Add to that the fact that openssl speed does NOT verify the results of the
transformations, so it's not usable for detecting errors during high load.
It's utter crap, just like you said.

Best regards,
Marek Vasut
--
To unsubscribe from this list: send the line "unsubscribe linux-crypto" in
the body of a message to majordomo@vger.kernel.org
More majordomo info at  http://vger.kernel.org/majordomo-info.html
Herbert Xu Oct. 11, 2015, 6:55 a.m. UTC | #8
On Sat, Oct 10, 2015 at 05:17:54PM +0100, Russell King - ARM Linux wrote:
>
> I _also_ notice that despite having the ARM assembly crypto functions
> enabled and built-in to the kernel, they don't appear in /proc/crypto -
> and this is because of patch 1 in this series, which blocks out any
> crypto driver which has a zero statesize (as the ARM crypto functions
> appear to have.)  I found this by rebuilding the ARM crypto stuff as
> modules, and then trying to insert them:

They're buggy and unfortunately this wasn't caught during the
review process.  The import/export functions are required and
certainly not optional.

> # modprobe sha512-arm
> modprobe: ERROR: could not insert 'sha512_arm': Invalid argument

This is the correct response and what will happen is that the
software implementation of sha512 will be used rather than the
accelerated sha512_arm.

Once the sha512_arm driver has been fixed then it can be loaded
again.

> So, I think it's best if this patch series is *NOT* merged until someone
> who knows the kernel crypto code gets to grips with what's supposed to be
> done in various parts of the code.  Yes, I know that Herbert suggested
> the approach in patch 1, but that _will_ cause regressions like the above
> when if it's merged.

Considering that the current driver can be used to trigger a kernel
oops from user-space I think preventing the buggy driver from loading
is the right thing to do.

We can then fix them one-by-one.

Cheers,
Herbert Xu Oct. 13, 2015, 1 p.m.

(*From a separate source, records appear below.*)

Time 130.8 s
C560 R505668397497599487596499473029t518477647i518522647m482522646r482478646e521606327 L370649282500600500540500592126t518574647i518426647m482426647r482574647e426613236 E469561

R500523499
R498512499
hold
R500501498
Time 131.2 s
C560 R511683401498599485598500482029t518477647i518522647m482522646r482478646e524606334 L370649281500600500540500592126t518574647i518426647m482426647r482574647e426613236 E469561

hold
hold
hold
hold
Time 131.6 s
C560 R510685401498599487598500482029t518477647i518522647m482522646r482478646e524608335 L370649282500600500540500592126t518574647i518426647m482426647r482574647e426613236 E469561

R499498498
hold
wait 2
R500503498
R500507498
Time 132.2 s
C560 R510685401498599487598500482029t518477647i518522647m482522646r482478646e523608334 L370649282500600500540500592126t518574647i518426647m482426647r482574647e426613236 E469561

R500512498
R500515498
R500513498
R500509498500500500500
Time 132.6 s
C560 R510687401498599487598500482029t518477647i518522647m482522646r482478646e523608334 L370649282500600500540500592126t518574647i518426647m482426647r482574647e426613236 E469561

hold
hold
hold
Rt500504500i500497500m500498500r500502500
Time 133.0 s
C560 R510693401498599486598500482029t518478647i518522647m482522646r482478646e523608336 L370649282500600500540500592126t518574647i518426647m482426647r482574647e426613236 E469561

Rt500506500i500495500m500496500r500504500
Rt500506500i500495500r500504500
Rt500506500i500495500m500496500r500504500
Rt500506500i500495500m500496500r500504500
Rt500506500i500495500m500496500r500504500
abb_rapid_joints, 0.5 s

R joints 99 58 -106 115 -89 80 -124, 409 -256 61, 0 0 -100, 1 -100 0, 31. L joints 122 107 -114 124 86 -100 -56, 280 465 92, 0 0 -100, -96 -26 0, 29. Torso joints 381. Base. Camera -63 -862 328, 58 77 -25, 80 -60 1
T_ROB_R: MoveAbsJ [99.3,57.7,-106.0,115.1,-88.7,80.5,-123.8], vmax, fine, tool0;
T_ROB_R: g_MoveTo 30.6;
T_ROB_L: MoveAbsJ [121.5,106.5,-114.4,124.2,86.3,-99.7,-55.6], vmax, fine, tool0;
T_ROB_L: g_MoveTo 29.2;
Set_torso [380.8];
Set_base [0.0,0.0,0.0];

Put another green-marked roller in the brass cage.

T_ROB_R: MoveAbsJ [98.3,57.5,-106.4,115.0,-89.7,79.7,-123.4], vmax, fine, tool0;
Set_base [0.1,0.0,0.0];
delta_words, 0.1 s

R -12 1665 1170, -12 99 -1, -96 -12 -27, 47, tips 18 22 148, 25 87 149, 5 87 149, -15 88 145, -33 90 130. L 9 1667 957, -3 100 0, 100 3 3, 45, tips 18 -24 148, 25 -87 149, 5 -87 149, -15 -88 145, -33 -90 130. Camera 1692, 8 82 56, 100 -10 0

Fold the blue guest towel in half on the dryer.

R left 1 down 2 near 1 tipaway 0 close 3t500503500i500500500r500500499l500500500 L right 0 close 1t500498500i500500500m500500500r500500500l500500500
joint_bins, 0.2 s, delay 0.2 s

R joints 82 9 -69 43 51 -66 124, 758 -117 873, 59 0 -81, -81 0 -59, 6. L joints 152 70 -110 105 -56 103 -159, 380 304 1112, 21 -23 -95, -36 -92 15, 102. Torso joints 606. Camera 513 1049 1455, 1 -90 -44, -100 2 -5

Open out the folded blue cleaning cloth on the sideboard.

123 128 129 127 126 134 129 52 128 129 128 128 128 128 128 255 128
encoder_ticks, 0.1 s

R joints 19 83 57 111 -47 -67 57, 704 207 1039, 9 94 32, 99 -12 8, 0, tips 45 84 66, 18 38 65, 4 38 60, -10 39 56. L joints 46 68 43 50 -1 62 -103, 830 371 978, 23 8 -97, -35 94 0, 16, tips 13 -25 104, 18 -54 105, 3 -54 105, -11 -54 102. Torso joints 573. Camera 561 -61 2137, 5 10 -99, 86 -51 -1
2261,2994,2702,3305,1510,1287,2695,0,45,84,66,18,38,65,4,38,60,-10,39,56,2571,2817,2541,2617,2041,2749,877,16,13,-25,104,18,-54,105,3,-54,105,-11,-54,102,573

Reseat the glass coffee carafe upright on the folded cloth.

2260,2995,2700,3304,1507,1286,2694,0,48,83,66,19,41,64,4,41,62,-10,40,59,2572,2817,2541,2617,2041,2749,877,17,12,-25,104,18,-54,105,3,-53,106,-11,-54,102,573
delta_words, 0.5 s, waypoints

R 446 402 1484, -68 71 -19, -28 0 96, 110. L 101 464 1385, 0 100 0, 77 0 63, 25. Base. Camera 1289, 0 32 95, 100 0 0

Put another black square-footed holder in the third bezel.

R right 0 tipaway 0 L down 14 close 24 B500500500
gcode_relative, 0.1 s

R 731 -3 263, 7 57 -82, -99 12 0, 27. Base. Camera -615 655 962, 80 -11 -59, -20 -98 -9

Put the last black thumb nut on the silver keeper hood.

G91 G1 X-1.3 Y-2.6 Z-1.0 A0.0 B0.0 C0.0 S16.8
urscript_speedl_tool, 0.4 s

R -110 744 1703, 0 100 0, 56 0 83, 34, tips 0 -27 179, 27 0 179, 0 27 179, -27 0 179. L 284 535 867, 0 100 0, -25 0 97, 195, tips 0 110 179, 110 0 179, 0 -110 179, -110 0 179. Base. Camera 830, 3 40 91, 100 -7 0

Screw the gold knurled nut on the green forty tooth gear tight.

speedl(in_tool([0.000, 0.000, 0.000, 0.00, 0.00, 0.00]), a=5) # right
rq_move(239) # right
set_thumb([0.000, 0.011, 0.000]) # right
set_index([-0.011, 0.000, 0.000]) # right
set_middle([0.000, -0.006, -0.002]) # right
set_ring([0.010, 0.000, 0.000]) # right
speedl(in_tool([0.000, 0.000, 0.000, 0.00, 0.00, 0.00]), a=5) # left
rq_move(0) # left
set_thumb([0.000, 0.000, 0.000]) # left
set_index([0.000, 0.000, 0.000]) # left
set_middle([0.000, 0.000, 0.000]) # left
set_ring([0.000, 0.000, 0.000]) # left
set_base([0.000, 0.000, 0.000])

UTC | #9
On Sun, Oct 11, 2015 at 02:55:05PM +0800, Herbert Xu wrote:
> On Sat, Oct 10, 2015 at 05:17:54PM +0100, Russell King - ARM Linux wrote:
> >
> > I _also_ notice that despite having the ARM assembly crypto functions
> > enabled and built-in to the kernel, they don't appear in /proc/crypto -
> > and this is because of patch 1 in this series, which blocks out any
> > crypto driver which has a zero statesize (as the ARM crypto functions
> > appear to have.)  I found this by rebuilding the ARM crypto stuff as
> > modules, and then trying to insert them:
> 
> They're buggy and unfortunately this wasn't caught during the
> review process.  The import/export functions are required and
> certainly not optional.

OK it looks like I was confused.  Yes the import and export functions
are required but for shash algorithms we provide a simple default.
This means that implementations can simply leave it NULL and they
will then use the default import/export functions which exports
the shash_desc as the state.

So Russell what I'll do is apply your patch without the hunk
for shash_prepare_alg.  IOW we will block any ahash algorithms
that leave state as zero since ahash does not provide a default
import/export function (it can't because it may involve hardware
state).  shash algorithms on the other hand won't be affected.

Cheers,
Russell King - ARM Linux Oct. 13, 2015, 1:55 p.m. UTC | #10
On Tue, Oct 13, 2015 at 09:00:48PM +0800, Herbert Xu wrote:
> On Sun, Oct 11, 2015 at 02:55:05PM +0800, Herbert Xu wrote:
> > On Sat, Oct 10, 2015 at 05:17:54PM +0100, Russell King - ARM Linux wrote:
> > >
> > > I _also_ notice that despite having the ARM assembly crypto functions
> > > enabled and built-in to the kernel, they don't appear in /proc/crypto -
> > > and this is because of patch 1 in this series, which blocks out any
> > > crypto driver which has a zero statesize (as the ARM crypto functions
> > > appear to have.)  I found this by rebuilding the ARM crypto stuff as
> > > modules, and then trying to insert them:
> > 
> > They're buggy and unfortunately this wasn't caught during the
> > review process.  The import/export functions are required and
> > certainly not optional.
> 
> OK it looks like I was confused.  Yes the import and export functions
> are required but for shash algorithms we provide a simple default.
> This means that implementations can simply leave it NULL and they
> will then use the default import/export functions which exports
> the shash_desc as the state.
> 
> So Russell what I'll do is apply your patch without the hunk
> for shash_prepare_alg.  IOW we will block any ahash algorithms
> that leave state as zero since ahash does not provide a default
> import/export function (it can't because it may involve hardware
> state).  shash algorithms on the other hand won't be affected.

Okay.

I've a larger queue of patches building at the moment for the Marvell
driver - I've found that it's touch-and-go whether it produces the
correct hash result, and previous hashes can affect subsequent hashes
in some circumstances.  I'm currently at another 7 patches, plus a
"big" as-yet uncommitted patch which is virtually a rewrite of the
DMA preparation - diffstat wise, in total it's looking like:

 drivers/crypto/marvell/cesa.h |   8 +-
 drivers/crypto/marvell/hash.c | 258 ++++++++++++++++++++++--------------------
 drivers/crypto/marvell/tdma.c |   7 ++
 3 files changed, 151 insertions(+), 122 deletions(-)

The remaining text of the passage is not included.